Primeiramente, o limite de 2% previsto no art. 52, § 1°, da Lei Federal nº 8.078/1990 (Código de Defesa do Consumidor) não pode ser imposto às relações entre locador e locatário. Isso se deve pelo fato da relação locatícia não ser considerada como de consumo, pois é totalmente regida pela Lei Federal n° 8.245/1991 (A Lei do inquilinato). Esse é o entendimento que prevalece na doutrina e jurisprudência, de forma que o Tribunal de Justiça do Rio de Janeiro, inclusive, editou a súmula n° 61 sobre o assunto, que expressa: "É válida, e não abusiva, a cláusula inserida em contrato de locação de imóvel urbano, que comina multa até o limite máximo de 10% sobre o débito locativo, não se aplicando a redução para 2%, prevista na Lei nº 8.078/90".
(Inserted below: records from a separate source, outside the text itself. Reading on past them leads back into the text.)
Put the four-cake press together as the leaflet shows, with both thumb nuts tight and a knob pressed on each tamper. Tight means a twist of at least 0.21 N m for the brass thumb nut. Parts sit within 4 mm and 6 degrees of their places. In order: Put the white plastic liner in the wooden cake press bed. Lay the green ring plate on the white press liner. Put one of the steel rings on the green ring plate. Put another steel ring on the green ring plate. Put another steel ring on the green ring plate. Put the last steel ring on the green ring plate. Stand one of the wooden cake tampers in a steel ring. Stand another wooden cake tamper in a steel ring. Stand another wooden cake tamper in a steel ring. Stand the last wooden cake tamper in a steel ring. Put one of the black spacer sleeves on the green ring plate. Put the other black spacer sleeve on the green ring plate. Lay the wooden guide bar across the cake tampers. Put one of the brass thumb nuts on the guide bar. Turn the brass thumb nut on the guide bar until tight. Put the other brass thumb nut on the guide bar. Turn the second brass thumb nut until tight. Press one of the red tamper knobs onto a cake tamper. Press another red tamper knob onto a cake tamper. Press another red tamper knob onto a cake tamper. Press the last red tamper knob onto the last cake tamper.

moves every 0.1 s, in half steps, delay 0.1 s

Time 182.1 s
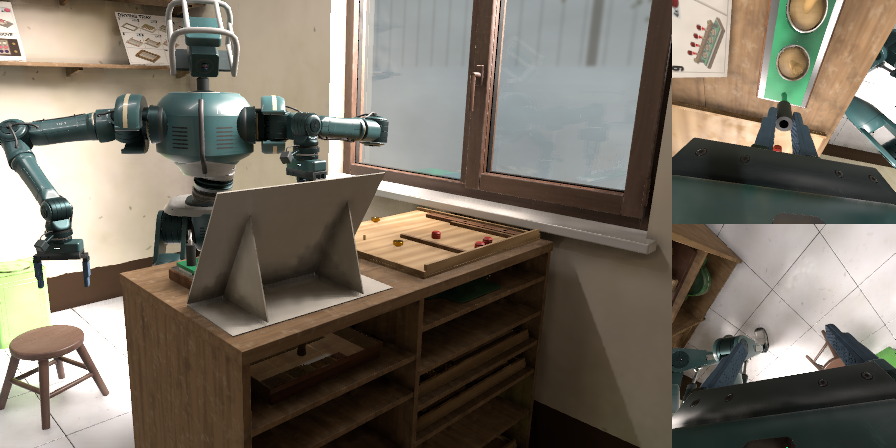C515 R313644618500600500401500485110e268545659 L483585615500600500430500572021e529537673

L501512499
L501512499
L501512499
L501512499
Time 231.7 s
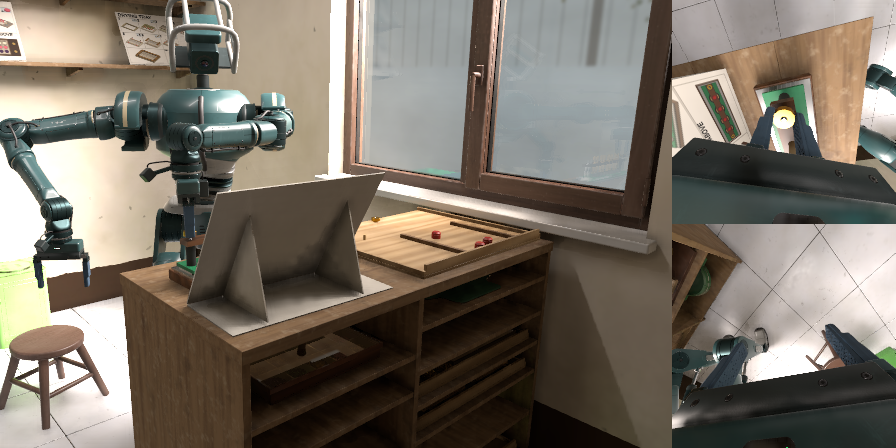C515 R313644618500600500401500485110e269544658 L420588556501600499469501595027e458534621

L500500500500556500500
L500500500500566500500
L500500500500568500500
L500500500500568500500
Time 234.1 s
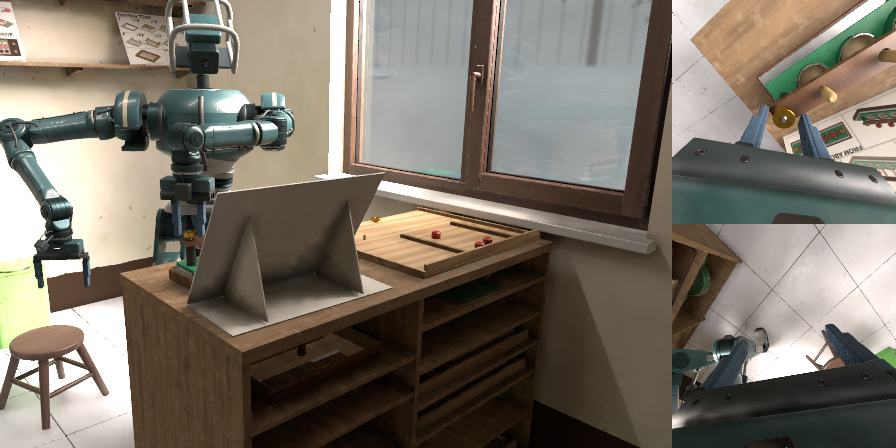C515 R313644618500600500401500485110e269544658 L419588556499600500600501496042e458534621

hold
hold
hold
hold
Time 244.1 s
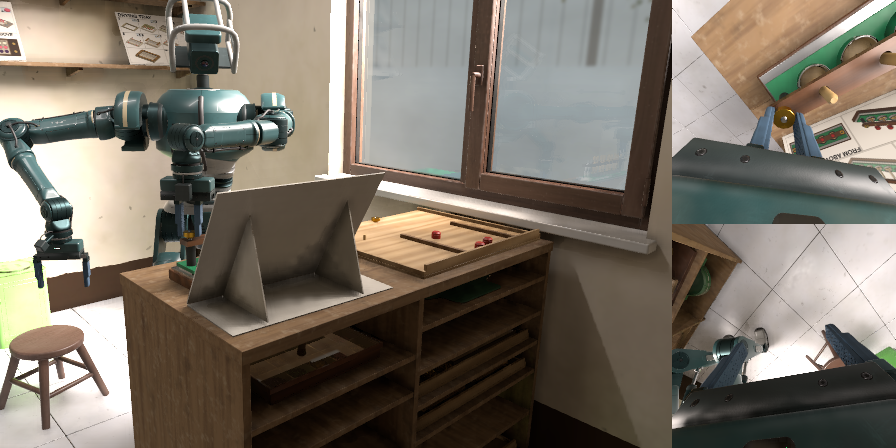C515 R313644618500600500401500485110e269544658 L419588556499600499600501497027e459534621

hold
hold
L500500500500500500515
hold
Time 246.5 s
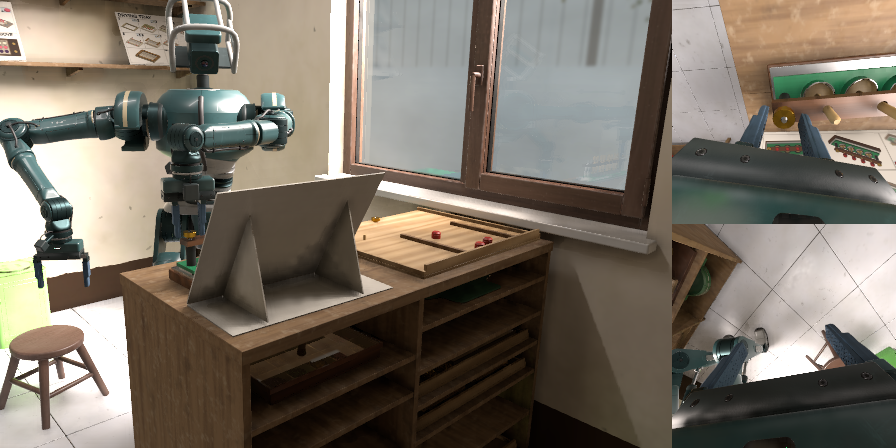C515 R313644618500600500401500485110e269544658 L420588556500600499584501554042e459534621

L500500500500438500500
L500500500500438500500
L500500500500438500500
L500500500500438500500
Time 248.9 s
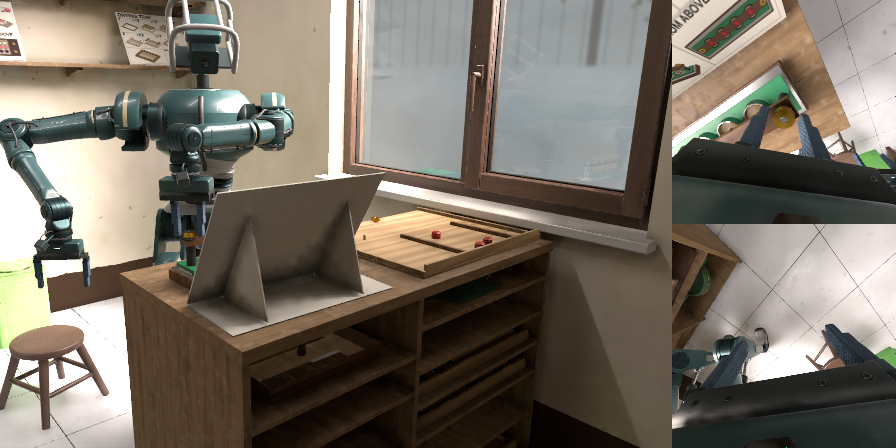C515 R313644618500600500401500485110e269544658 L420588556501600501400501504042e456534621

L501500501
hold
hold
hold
Deve-se ressaltar que, à época da edição da súmula n° 61, ainda não vigorava o Código Civil Brasileiro (CCB) de 2002, o que obriga os profissionais de direito a interpretarem qualquer limite de multa por inadimplemento, agora, sob a luz da nova sistemática trazida pelo CCB. Por esse motivo, em que pese a súmula mencionada: pergunta-se, pode a multa ser superior a 10%? Acredita-se que sim, pelas razões expostas a seguir.

O limite da multa contratual em 10% está previsto no art. 9º do Decreto Federal n° 22.626 de 1933 (a Lei de usura), que havia sido especialmente elaborado para regulamentar situações do Código Civil de 1916 e não do atual. Tanto é que o CCB de 2002 não faz nenhuma menção ao decreto, diferente da Lei do Inquilinato, a qual o CCB teve o cuidado de mantê-la em vigor de acordo com a remissão expressa do art. 2.036.

Em uma interpretação sistemática do Código Civil, parece claro que o legislador, quando há necessidade, protege a vigência de leis que considera compatíveis com o Código. Outro exemplo seria a Lei Federal n° 6.404, que trata das Sociedades Anônimas, cuja vigência foi mantida pelo art. 1.089: "a sociedade anônima rege-se por lei especial, aplicando-se-lhe, nos casos omissos, as disposições deste Código."

Caso análogo é o do Decreto Federal n° 2.681 de 1912, que regulava a responsabilidade civil nas estradas de ferro e que foi revogado tacitamente pelo Código Civil, uma vez que o Código disciplina tanto o Transporte de bens e pessoas quanto a Responsabilidade Civil. Da mesma forma que o Decreto Federal (decreto do Poder Legislativo) n° 3.708 de 1919, que regulava a constituição de sociedades por quotas de responsabilidade limitada, e que também foi revogado tacitamente pelo Livro II da Parte Especial do Código Civil (Direito da Empresa). Tudo isso nos leva à conclusão lógica da revogação tácita do art. 9° da "Lei de usura" que determinava: "não é válida a cláusula penal superior a importância de 10% do valor da dívida".

Alternativamente, mesmo que se entenda que o Código Civil não derrogou qualquer dispositivo da Lei de usura, assim como o Código de Defesa do Consumidor, a norma não seria aplicável aos contratos de locação, uma vez que o art. 9º do Decreto 22.626 é aplicável somente para os contratos de mútuo (art. 1.262 do Código Civil de 1916) e os contratos de locação são regidos por lei específica. Nesse sentido, a jurisprudência do Superior Tribunal de Justiça (vide Recurso Especial 324.015/SP) e de vários Tribunais estaduais têm admitido a fixação de multa moratória em patamar superior a 10% do valor do aluguel (vide Apelações Cíveis nº 2008.001.09749, nº 2006.001.10270, nº 2003.001.29498, nº 2003.001.36084 e nº 2002.001.22529 do Tribunal de Justiça do Estado do Rio de Janeiro; Apelações nº 1054993-0/2, nº 1061978-0/0, nº 1101732-0/3 e nº 851997-0/4 do Tribunal de Justiça de São Paulo).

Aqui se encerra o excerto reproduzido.